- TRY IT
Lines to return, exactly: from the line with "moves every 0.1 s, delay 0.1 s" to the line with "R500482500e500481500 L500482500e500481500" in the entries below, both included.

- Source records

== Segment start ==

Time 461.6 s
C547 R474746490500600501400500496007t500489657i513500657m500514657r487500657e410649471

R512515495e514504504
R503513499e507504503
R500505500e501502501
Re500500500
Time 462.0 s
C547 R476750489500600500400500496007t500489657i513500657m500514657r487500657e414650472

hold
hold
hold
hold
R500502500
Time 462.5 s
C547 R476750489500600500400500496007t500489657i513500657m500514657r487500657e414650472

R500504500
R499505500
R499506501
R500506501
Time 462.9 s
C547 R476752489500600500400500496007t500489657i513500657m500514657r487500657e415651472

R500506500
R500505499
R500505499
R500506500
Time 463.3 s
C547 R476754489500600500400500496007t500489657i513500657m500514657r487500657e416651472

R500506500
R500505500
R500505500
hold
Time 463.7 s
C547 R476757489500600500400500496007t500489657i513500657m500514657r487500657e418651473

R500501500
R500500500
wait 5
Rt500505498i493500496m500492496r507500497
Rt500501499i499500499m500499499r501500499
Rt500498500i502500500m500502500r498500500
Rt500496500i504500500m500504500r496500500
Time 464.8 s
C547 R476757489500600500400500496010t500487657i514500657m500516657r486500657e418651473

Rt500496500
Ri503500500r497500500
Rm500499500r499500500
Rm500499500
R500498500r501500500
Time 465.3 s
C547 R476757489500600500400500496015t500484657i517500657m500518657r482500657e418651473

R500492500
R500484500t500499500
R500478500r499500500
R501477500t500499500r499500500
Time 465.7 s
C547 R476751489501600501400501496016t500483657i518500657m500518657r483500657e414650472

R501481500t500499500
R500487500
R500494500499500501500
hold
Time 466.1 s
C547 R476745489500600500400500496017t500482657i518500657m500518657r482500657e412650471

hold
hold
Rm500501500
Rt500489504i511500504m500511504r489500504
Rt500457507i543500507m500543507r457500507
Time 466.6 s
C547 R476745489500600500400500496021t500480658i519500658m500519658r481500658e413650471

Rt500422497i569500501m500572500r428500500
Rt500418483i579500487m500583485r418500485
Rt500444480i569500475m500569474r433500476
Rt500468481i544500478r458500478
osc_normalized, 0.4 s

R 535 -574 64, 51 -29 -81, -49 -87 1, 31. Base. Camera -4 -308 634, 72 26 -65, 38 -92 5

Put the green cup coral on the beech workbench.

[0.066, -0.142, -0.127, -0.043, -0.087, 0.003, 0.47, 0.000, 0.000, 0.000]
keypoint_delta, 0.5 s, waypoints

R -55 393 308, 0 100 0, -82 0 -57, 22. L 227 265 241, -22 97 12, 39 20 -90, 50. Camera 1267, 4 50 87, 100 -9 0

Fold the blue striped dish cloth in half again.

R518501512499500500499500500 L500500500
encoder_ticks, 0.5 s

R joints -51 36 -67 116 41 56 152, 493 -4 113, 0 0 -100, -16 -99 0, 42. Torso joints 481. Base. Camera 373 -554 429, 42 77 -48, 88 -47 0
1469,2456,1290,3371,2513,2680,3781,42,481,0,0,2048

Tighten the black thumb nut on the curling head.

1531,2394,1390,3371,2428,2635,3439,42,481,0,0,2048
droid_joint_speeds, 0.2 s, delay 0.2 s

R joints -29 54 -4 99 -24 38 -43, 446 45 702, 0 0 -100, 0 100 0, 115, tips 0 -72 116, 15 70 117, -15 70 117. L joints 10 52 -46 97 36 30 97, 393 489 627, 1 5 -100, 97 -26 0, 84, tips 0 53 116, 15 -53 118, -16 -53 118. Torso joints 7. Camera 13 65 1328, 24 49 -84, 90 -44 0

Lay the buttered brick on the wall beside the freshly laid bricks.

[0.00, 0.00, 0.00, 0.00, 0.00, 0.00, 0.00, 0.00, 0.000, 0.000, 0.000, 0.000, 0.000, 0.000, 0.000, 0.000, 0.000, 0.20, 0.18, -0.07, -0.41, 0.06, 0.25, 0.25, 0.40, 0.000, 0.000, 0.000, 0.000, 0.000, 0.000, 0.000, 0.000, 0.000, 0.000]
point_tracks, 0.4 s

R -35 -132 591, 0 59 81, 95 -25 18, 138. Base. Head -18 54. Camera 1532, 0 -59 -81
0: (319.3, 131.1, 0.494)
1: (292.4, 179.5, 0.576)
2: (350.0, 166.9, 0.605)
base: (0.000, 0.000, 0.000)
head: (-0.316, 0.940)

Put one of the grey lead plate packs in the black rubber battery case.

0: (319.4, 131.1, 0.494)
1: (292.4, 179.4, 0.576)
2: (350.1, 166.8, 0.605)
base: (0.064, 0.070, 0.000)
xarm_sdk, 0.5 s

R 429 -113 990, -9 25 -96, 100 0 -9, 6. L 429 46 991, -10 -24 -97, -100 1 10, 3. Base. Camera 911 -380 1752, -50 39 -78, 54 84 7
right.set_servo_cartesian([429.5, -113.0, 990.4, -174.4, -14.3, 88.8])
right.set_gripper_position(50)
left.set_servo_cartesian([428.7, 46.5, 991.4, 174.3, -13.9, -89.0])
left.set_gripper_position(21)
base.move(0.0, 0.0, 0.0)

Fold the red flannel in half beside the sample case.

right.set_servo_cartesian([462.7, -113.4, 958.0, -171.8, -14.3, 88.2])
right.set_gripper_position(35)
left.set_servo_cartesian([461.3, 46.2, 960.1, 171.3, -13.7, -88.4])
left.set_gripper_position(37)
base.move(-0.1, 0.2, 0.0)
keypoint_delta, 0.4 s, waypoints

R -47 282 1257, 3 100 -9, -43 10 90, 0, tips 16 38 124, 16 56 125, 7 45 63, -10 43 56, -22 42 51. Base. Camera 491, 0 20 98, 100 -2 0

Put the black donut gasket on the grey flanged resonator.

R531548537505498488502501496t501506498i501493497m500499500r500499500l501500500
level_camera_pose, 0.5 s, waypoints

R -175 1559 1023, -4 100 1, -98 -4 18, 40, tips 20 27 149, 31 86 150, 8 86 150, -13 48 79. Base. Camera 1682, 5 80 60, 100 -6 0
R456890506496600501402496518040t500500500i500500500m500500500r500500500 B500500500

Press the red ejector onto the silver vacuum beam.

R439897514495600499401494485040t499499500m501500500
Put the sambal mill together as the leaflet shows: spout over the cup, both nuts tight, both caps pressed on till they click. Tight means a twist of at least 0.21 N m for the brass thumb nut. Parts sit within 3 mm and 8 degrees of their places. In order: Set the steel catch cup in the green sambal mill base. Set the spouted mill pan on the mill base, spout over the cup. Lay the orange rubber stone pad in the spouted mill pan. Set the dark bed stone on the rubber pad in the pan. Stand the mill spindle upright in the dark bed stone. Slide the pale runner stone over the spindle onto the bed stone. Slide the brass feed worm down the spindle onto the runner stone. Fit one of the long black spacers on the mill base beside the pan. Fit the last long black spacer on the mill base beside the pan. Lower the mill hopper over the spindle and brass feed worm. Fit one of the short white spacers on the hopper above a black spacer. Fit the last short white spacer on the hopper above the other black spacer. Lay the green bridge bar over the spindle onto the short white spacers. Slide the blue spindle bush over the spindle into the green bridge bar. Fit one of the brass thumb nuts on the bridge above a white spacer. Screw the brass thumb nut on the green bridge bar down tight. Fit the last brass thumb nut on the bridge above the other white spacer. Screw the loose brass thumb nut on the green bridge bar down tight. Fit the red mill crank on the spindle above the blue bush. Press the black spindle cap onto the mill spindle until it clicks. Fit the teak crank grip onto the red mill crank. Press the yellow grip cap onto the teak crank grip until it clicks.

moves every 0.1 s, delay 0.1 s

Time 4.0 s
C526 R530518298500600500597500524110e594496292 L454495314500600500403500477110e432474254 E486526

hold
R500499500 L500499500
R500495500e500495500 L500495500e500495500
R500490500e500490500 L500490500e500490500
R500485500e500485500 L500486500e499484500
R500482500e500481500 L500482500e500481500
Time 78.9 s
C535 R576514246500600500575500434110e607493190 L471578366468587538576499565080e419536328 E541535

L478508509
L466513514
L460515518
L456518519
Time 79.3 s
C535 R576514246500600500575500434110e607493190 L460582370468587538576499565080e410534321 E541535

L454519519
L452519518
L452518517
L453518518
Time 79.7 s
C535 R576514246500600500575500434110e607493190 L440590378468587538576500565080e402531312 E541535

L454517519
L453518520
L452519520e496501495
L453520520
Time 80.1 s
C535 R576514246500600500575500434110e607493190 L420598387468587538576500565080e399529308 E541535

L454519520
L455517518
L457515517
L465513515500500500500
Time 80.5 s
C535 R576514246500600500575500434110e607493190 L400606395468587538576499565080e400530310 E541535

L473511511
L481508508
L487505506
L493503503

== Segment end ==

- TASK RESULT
moves every 0.1 s, delay 0.1 s

Time 4.0 s
C526 R530518298500600500597500524110e594496292 L454495314500600500403500477110e432474254 E486526

hold
R500499500 L500499500
R500495500e500495500 L500495500e500495500
R500490500e500490500 L500490500e500490500
R500485500e500485500 L500486500e499484500
R500482500e500481500 L500482500e500481500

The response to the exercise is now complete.